Malrok Duskwell Malrok Duskwell
 


MALROK DUSKWELL
Tip the Scales


He watched the tile crack in Isur’s grip—porcelain shards catching light like the enamel of molars. Something about the way the Karkarodon said building material made his head tilt, as if reconsidering the pieces all over again.

“No structure worth building has that many eyes.”

He leaned, inspecting the slates, broad hands resting on the table’s edge. Not seated. Not stepping back. Just close enough to inspect the same pieces Isur was crushing.

The burly man across the way was still talking. Much too bold, assuming to highly of their station. They needed humbling, for balance. Malrok felt just choleric and sanguine enough to do so anyway.

“Hey, peanut gallery, sit down or step back.” Called a burly looking human to Malrok. “And you, stop eating and breaking the dominoes!” Under his breath, even in this bar, the word freaks was clear.

“You speak like a virginal Wyrdkin,” Malrok said loudly, dismissively, not looking at him. “Loud, Intrusive, and challenging your betters.”

His hand hovered over the scattered chips. He didn’t touch them. Just let the silence stretch, like bait on the hook.

"Sadly, I don't think anyone here is interested in mating with you, so stop flaunting colors you don't have."

The Concordian Anchorborn set aside his shortspear, implication clear.

Step up and be beaten down – without the need of a weapon.

Isur Isur
 

Isur

Are you a bad fish too?
Isur could get behind this other one. He was Black Sun too, wasn’t he? Honestly, all the softskins looked the same to Isur. But if he was? They could be friends. The Karkarodon was not happy with this game, and thinking of the pips as eyes? Did not help.

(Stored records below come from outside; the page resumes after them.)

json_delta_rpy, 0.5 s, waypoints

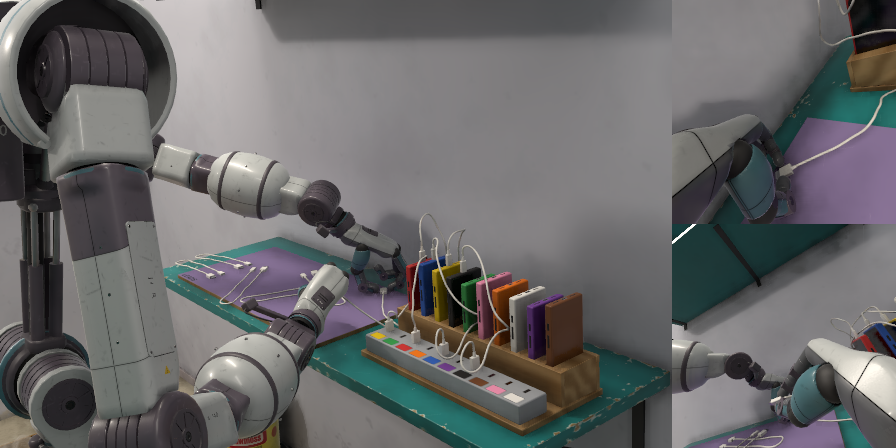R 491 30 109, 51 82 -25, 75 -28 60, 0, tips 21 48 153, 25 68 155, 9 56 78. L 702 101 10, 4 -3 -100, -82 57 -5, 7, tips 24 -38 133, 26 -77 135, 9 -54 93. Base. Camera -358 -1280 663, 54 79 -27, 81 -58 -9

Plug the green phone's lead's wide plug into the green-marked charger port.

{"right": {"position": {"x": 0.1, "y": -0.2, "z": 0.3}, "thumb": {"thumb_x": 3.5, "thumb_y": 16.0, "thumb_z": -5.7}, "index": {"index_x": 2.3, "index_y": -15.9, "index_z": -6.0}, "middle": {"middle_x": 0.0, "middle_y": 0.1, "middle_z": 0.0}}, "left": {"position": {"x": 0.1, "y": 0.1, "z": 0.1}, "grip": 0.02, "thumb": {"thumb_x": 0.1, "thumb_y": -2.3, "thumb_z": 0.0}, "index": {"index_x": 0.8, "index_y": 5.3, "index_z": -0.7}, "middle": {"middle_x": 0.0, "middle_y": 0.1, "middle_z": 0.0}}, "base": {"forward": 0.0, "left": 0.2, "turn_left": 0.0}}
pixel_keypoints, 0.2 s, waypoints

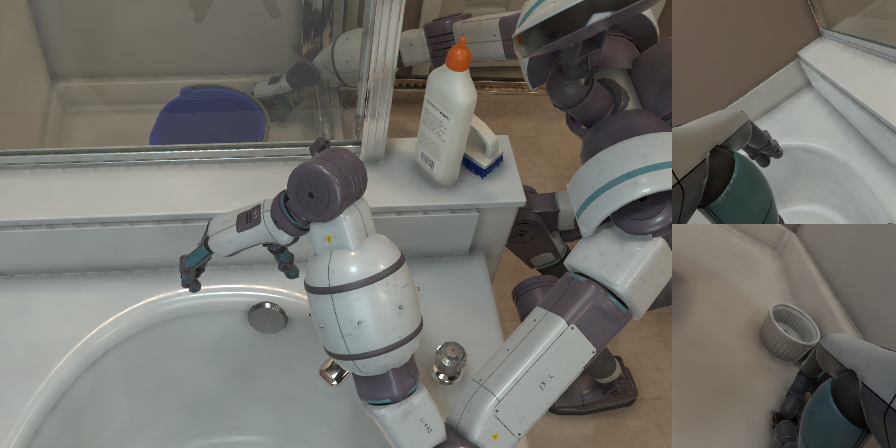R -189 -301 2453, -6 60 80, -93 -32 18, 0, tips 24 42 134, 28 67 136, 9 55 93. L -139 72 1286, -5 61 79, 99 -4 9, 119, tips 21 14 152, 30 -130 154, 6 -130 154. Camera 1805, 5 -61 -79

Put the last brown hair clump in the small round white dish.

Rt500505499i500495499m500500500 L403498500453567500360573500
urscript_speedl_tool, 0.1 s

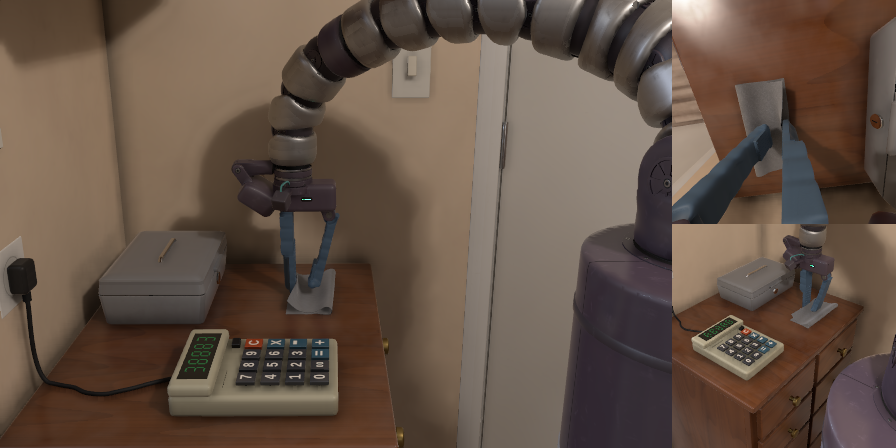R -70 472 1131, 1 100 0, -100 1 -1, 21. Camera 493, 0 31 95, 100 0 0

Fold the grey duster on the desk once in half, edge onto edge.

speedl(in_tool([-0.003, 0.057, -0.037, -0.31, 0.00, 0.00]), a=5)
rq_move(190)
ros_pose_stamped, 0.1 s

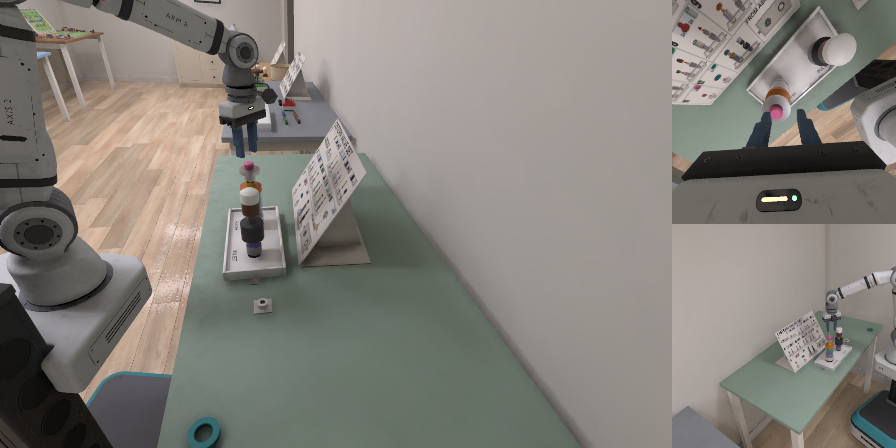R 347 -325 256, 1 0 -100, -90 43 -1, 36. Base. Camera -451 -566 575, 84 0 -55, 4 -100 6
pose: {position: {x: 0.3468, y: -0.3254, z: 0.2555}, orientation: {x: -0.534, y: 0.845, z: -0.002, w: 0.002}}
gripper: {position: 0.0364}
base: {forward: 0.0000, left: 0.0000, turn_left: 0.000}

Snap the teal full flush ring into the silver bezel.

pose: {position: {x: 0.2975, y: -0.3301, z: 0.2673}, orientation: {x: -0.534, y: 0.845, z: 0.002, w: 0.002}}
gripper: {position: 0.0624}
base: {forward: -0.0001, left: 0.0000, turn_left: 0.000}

He had fought many an aquatic species, and so many had more eyes than were rightfully necessary. Or no eyes at all. And these bones, these dominoes had the same vibe to the enforcer. Sure, the shark had the Force, but he got it through absolute training of his physical body. It didn’t give him the danger sense that it gave the Jedi.

Though when his axe was in hand, it did make him feel more intune with the world. Especially combat.

Here? There wasn’t exactly the need for fighting.

“I like the way you speak. Join us for the game?”
He looked to the others at the table in a gaze that did not allow for questions.